Mulcahy loves carrying out the Story Stem Assessment Protocol work with children where he works with children aged four to eight and they set out that they are going to develop the child’s story. “The procedure involves using Duplo dolls, animals and props. The child is given a series of ordinary family scenarios, say a drink is spilled, and then asked to “show and tell” what happens next in their story. I’ve had children replicate to an unbelievable extent reports about domestic violence that happened 18 months earlier, it is quite extraordinary. Giving the children the opportunity through play doesn’t place the child in the positon of ‘shopping’ directly their mum or dad. It allows the child to represent their experience of family through play and the standardised rating system is highly reliable for measuring attachment,” he adds.
In his consultancy work, Mulcahy also works with parents with mental health problems and while he has not recently had cases involving parents with schizophrenia or psychoses, there have been cases involving parents with a personality disorder.
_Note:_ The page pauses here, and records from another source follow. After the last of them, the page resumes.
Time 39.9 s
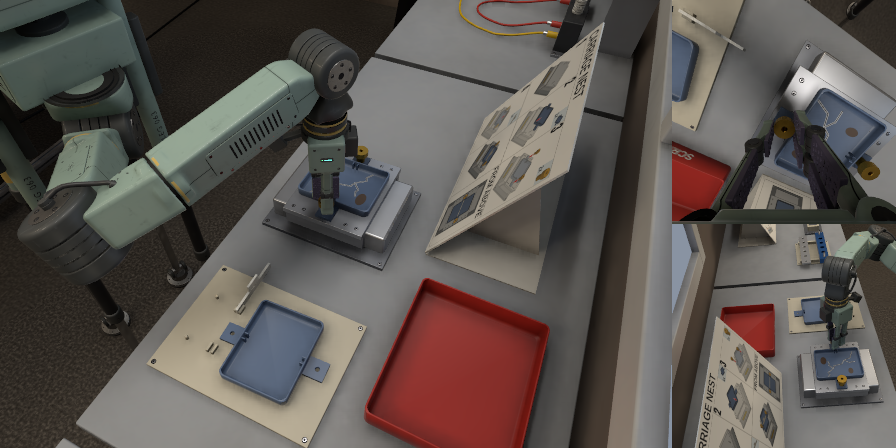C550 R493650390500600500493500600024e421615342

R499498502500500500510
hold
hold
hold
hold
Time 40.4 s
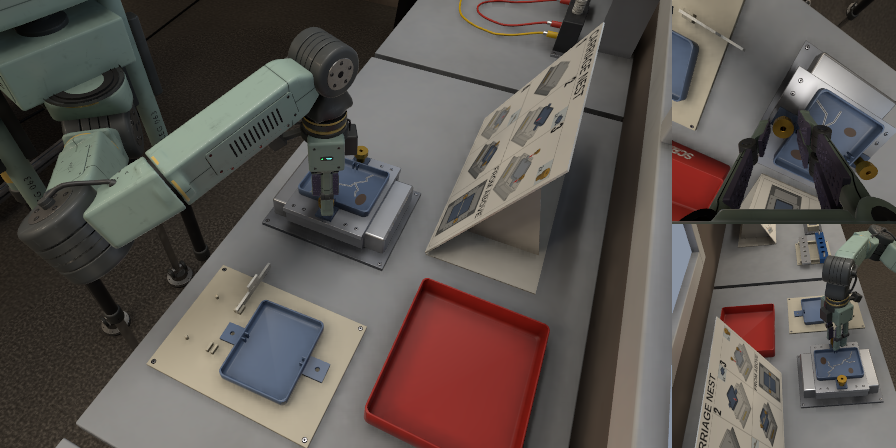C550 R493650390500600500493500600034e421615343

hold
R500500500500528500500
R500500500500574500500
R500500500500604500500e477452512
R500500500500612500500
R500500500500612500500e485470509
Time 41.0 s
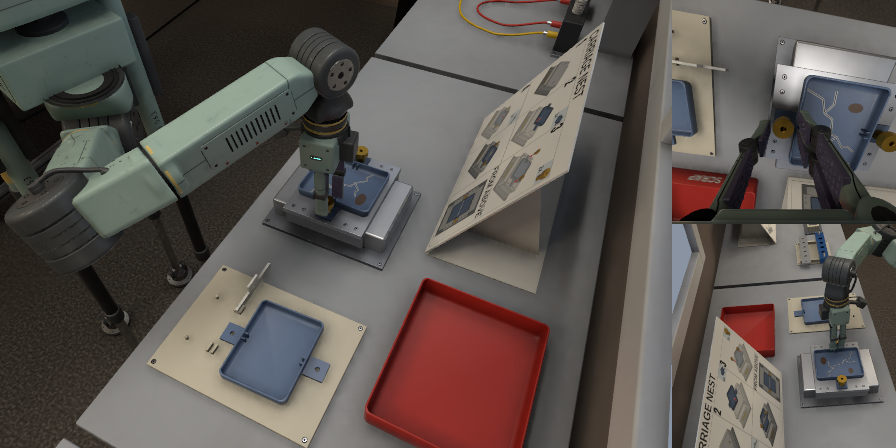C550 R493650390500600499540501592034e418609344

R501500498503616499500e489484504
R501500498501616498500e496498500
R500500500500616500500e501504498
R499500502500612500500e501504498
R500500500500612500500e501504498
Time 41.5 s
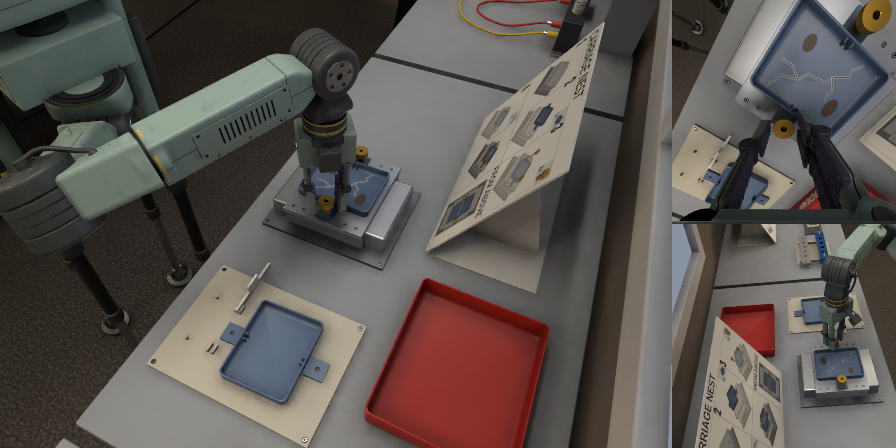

Often, when two parents separate and are unable to resolve the issues it ends up in court. The court will request an expert opinion and one of the challenges for the ISW is to get to what the issues are really about, says Mulcahy. Parenting difficulties are not separate from mental health difficulties in terms of nurturing and sustaining relationships whether that is with children, adults or other professionals. Often when the relationship between the parent and the social worker has broken down, it will emerge that other relationships have broken down between the parent and the school or the parent and a helping professional.
The techniques Mulcahy uses with most parents no matter what the difficulties they are experiencing be it learning difficulties, domestic violence, substance misuse or mental health problems is to go back to basics and show the person respect, listen to them and offer them help to tell their story. “I’m an old fashioned social worker and I take the history of the person combined with their current environment, to try and understand that person,” said Mulcahy. “I take their history, their schooling, childhood, relationships and drill down to what has led to this situation.”
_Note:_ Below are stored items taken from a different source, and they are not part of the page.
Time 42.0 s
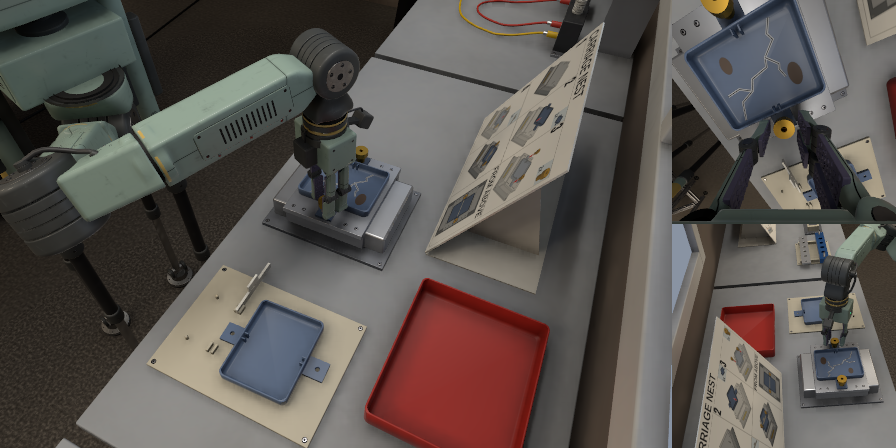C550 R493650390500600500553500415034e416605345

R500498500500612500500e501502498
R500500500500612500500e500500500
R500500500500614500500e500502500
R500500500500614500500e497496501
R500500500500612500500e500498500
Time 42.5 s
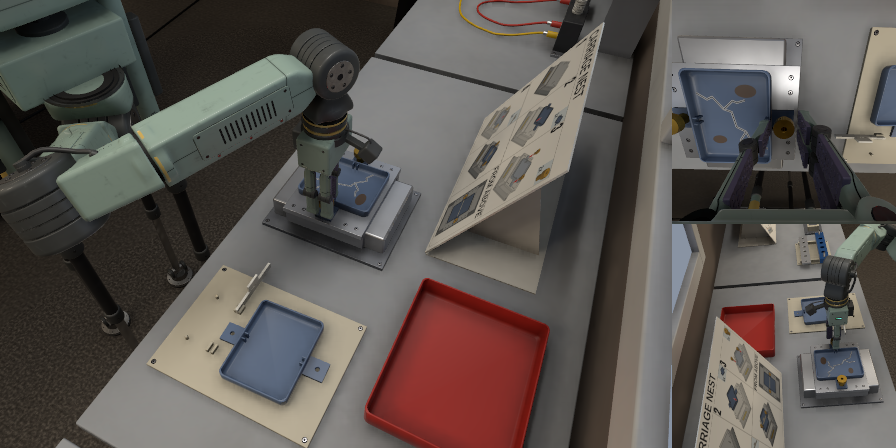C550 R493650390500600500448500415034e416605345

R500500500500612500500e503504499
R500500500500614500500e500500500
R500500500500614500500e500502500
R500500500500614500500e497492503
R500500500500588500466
He also uses the parent development interview which he says is a “very good tool to use when assessing parents’ capacity for sensitive/competent enough care”. Mulcahy says it assesses to what extent the parent has the ability for “reflective functioning”. This is the capacity to recognise and respond to their child’s separate mind and states.
As well as his independent work, Mulcahy has researched and published on outcomes for children after care proceedings and relationship based social work and also researched the assessment needs of parents and children's experience of their assessment in care proceedings.
“I am interested in how we can promote good outcomes for children and families experiencing difficulties including child maltreatment, neglect and loss,” says Mulcahy. “I am always interested in research and writing and as an ISW, keeping in touch with the latest thinking, development and research is vitally important,” concludes Mulcahy.